In a historic verdict for the Jan. 6th investigation, a federal jury in the nation’s capital convicted two of the top leaders of the right-wing Oath Keepers extremist group of seditious conspiracy — a rarely used charge accusing them of plotting to violently overthrow the U.S. government or prevent the execution of its laws.
Oath Keepers founder Stewart Rhodes and Florida chapter leader Kelly Meggs were convicted Tuesday on that count. Jessica Watkins, Thomas Caldwell, and Kenneth Harrelson were acquitted of that top charge but also received guilty verdicts on serious felonies.
All five defendants were convicted of obstruction of an official proceeding of Congress. Both the seditious conspiracy charge and the obstruction charge carry a potential 20-year prison sentence.
The jury’s verdict comes after three of deliberation following a trial that stretched on for nearly seven weeks. Jurors heard testimony from FBI agents investigating the attack, law enforcement officers who were on the ground at the Capitol that day, and even some former members of the Oath Keepers, an anti-government militia founded by Rhodes in 2009 after the election of former President Barack Obama.
The Oath Keepers trial is one of the most high-profile cases yet in the government’s expansive prosecution of the Jan. 6 riot, when scores of Donald Trump supporters overwhelmed law enforcement and forcibly entered the Capitol while Congress was certifying President Joe Biden‘s 2020 electoral win. Lawmakers were forced to either evacuate the building or shelter in place until the violent chaos subsided.
Rhodes and his co-defendants were the first to be charged with seditious conspiracy in connection with the insurrection attempt. Enrique Tarrio, the leader of the “Western chauvinist” Proud Boys extremist group, was similarly charged in June; his trial is set for Dec. 12 before U.S. District Judge Timothy Kelly, a Trump appointee.
With the seditious conspiracy charge, jurors were asked to determine whether the defendants had plotted to use violence to overthrow the U.S. government, or stop the execution of its laws, by force.
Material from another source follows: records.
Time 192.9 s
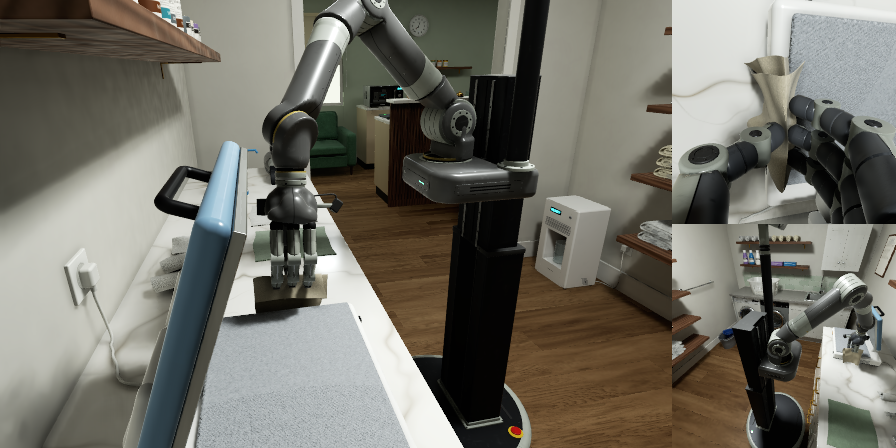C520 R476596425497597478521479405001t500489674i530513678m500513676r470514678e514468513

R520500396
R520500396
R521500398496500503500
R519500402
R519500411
With this verdict, the answer is an unequivocal “yes” — as to two top leaders.
Such weighty convictions, in a case seen as one of the centerpieces to date in an investigation with hundreds of charged defendants, brought out statements from the top Justice Department officials, right up to Attorney General Merrick Garland.
“The Justice Department is committed to holding accountable those criminally responsible for the assault on our democracy on January 6, 2021,” Garland said. “The prosecutors and agents on this case worked tirelessly, with extraordinary skill, and in the best traditions of the Department of Justice.”
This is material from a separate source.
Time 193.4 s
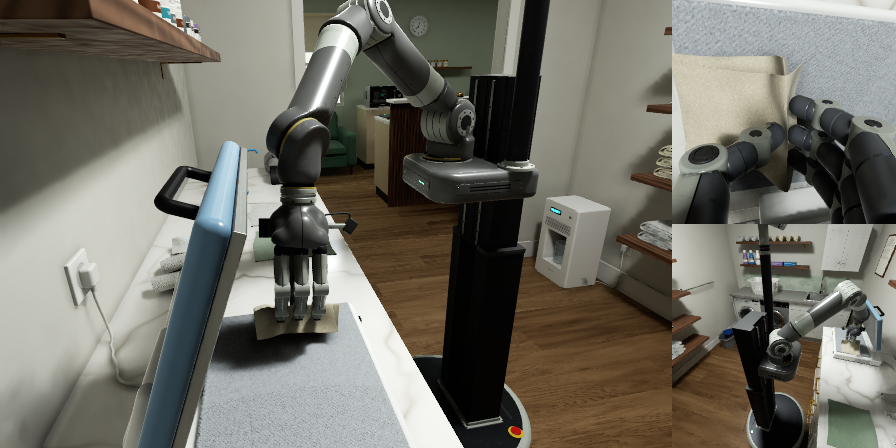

FBI Director Christopher Wray, a Trump appointee whose agency did not blink from searching the former president’s Mar-a-Lago home earlier this year, said the verdict made a statement.
“As this case shows, breaking the law in an attempt to undermine the functioning of American democracy will not be tolerated,” Wray wrote.
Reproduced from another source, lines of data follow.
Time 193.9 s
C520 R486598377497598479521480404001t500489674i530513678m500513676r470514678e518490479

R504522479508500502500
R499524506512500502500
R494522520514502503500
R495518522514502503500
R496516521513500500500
U.S. Attorney Matthew M. Graves, who leads the district at the heart of the Jan. 6 investigation, also sounded a similar note in defense of democracy.
According to the government, Rhodes was the driving force behind the Oath Keepers members’ plot to keep Trump in power, launching his alleged plan as early as Nov. 9, 2020. Prosecutors shared a partial recording from a conference call among members of the group on the teleconferencing service GoToMeeting. Defense lawyers attempted to undermine the value of that recording by focusing on the man who made it: Abdullah Rasheed, a convicted child sex offender who had been named the head of the West Virginia Oath Keepers. As Assistant U.S. Attorney Jeffrey Nestler pointed out during closing arguments, however, the defense never questioned the authenticity of that recording, regardless of who was behind it.
Rhodes also publicly urged Trump to invoke the Insurrection Act, which he believed would essentially give him free rein to raise a militia and use force to block Biden from taking office.
Defense attorneys argued that there could not have been a conspiracy because there was no actual plan to breach the Capitol that day. One defense witness testified that the Signal chats and GoToMeeting calls in which Rhodes appeared to encourage Oath Keepers members to interfere with the certification of the election amounted to little more than “locker room talk,” albeit bluster that had “too far.”
The trial was the first of two in a case that originally charged 11 co-defendants with the sedition and obstruction crimes. Four remaining defendants — Roberto Minuta, Ed Vallejo, Joseph Hackett, and David Moerschel — are set to face trial starting Nov. 29.
Two co-defendants, Joshua James and Brian Ulrich, had previously pleaded guilty and have been cooperating with the government’s prosecution.
[Image of Rhodes via the Collin County (Texas) Jail. Images of Watkins, Harrelson, Caldwell, and Meggs via FBI court filings.]